The fiber is then transformed into the fabric and cut and sewn into a wide variety of products — from clothing to car interiors!


ECONYL is a type of regenerated nylon made from waste from landfills and oceans. Going beyond the conventional recycling process, ECONYL uses regeneration, which ensures that the new fabric is exactly the same as virgin raw nylon — meaning ECONYL has like-new qualities and can be infinitely recycled and recreated into new products.

To put the impact of ECONYL into numbers, for every 10,000 tons of ECONYL material made, it spares 57,100 tons of carbon dioxide being emitted into the atmosphere and 70,000 barrels of crude oil from being used. 

Behind the Process

ECONYL is made using a closed-loop regeneration process. The first step is to rescue the waste from oceans and landfills from across the globe, including throughout the U.S., Canada, Greece, Egypt, Thailand, and Norway. ECONYL specifically looks for items with nylon in them, including used carpets, clothing, and discarded fishing nets.

Behind the Process of ECONYL
Graphic from ECONYL

The nylon that was in those items is then separated, cleaned, shredded, compacted, and packed in a waste treatment center in Slovenia. That nylon is then transported to ECONYL’s regeneration facility.

The next step, called ECONYL Depolymerization, is an innovative proprietary system where nylon’s six molecules are unzipped and returned to their monomer state. These monomers are then bonded together again to other identical monomers to form the nylon six polymer in ECONYL’s Polymerization process. Monomers are the simplest units of polymers, and the process of linking these monomers to form polymers is called polymerization. 

After this advanced transformation process, the ECONYL is sent to production facilities where it’s processed into yarn for commercial use. The company produces carpet yarn for the home interiors industry and textile yarn for the fashion industry.

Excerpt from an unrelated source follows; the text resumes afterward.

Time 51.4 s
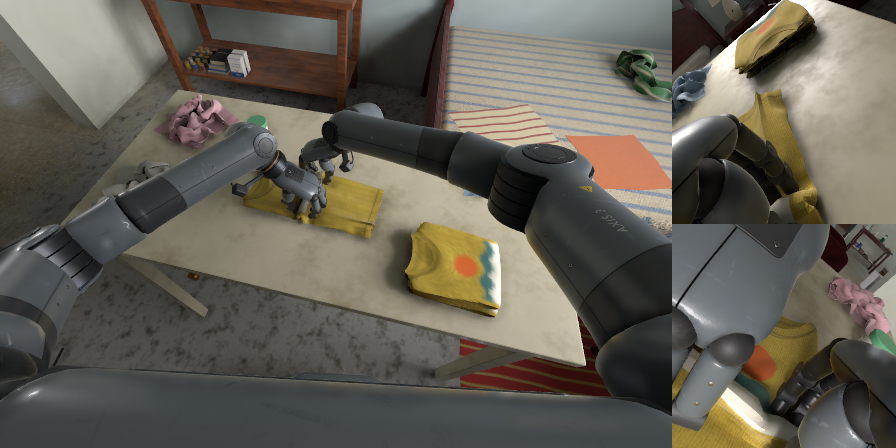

ECONYL is commonly used for carpeting and apparel, especially in swimwear and activewear. What’s incredible about the regeneration process is that once these ECONYL products have reached the end of their lifecycle, the fabric can enter back into the regeneration process and be transformed into like-new nylon once again.

Brands Using These Sustainable Fibers:

Sensi Graves

Sensi Graves is a women-run and-owned brand with high-quality, sustainably made swimwear. Founder Sensi Graves is a professional kiteboarder and is dedicated to creating comfortable, performance-level suits to empower women in sports.

All of the brand’s swimwear is made in the U.S. by seamstresses who earn fair wages, and the pieces in our Sensi Graves collection are made from either ECONYL or REPREVE. The swim brand also donates 1% of every purchase to nonprofits committed to environmental protection.

Values: Sustainable, Made in USA, Vegan, Women-Owned

Saturday Swimwear

Saturday Swimwear is a sustainable, women-owned brand with swimwear all handmade in the United States. Emily Laplume, the owner and designer behind the label, sews each and every piece herself in her van as she travels across the country. The brand’s earth-friendly, durable fabric is made from a blend of ECONYL and LYCRA XTRA LIFE.

Considering their impact across every step of the production process, Saturday Swimwear uses entirely biodegradable and compostable materials for their packaging.